Data Science & Machine Learning Engineer, Akvelon
Workshop topic: Dimension reduction for image clustering using convolutional autoencoder
Abstract: On the workshop we will describe the solution for the task of the dimension reduction of the image dataset for further clustering using convolutional autoencoder. The program includes the following steps:
1. Building and training autoencoder model (python3, keras).
2. Dimension reduction of real image dataset via autoencoder model.
3. Clustering of image dataset.
4. Comparing precision of convolutional neural network trained on original dataset with another feed-forward neural network trained on compressed dataset.
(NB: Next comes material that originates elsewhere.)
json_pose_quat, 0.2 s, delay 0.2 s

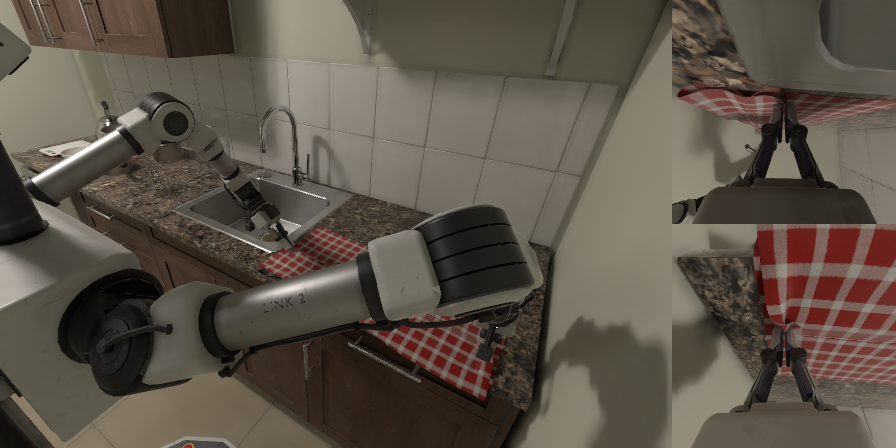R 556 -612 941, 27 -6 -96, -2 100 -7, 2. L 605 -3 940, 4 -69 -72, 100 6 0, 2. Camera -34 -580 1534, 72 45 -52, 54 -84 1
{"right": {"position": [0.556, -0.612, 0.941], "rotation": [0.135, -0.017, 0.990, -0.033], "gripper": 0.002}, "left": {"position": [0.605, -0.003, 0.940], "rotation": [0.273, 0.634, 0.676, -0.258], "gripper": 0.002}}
5. Image dataset clustering (python3, kmeans).
Most clustering algorithms require the linear dimension of the dataset. In the case of images, we are dealing with a 3-dimension matrix (height, width, 3 rgb values). The convolutional autoconcoder allows to reduce the image dataset to 1-ddimensional form. Correct approach for selection of the size of the bottleneck (the dimension of the compressed data) allows to decrease loss of precision.
About: Kostiantyn Isaienkov is a Data Science & Machine Learning Engineer, who works in Akvelon and has 3 years of commercial experience. Kostiantyn is interested in NLP, computer vision and time series forecasting. He has several publications in the field of applied problems of artificial intelligence. Kostiantyn is a kernels expert on Kaggle platform.